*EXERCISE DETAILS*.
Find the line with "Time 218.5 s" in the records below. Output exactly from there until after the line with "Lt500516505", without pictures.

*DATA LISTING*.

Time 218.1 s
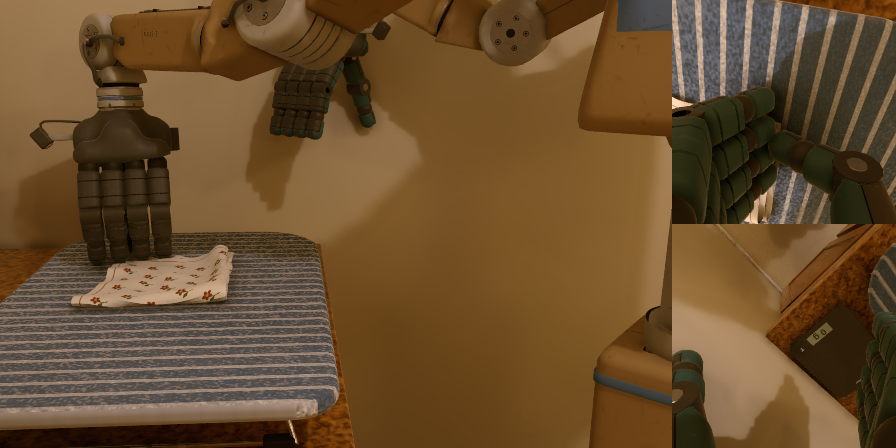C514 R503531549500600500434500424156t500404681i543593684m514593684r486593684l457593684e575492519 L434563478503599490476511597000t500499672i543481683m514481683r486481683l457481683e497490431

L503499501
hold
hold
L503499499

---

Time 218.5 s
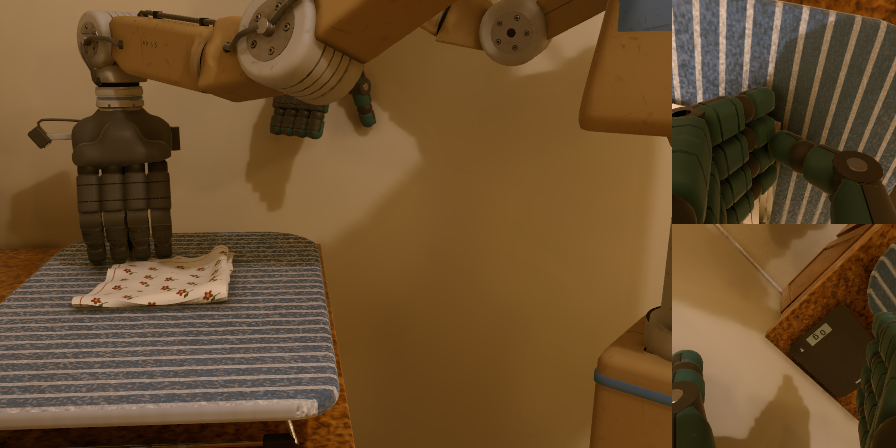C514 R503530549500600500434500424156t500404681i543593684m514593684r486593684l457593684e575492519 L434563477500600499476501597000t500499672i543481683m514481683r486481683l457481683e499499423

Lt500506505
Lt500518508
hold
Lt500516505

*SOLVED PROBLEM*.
Time 218.5 s
C514 R503530549500600500434500424156t500404681i543593684m514593684r486593684l457593684e575492519 L434563477500600499476501597000t500499672i543481683m514481683r486481683l457481683e499499423

Lt500506505
Lt500518508
hold
Lt500516505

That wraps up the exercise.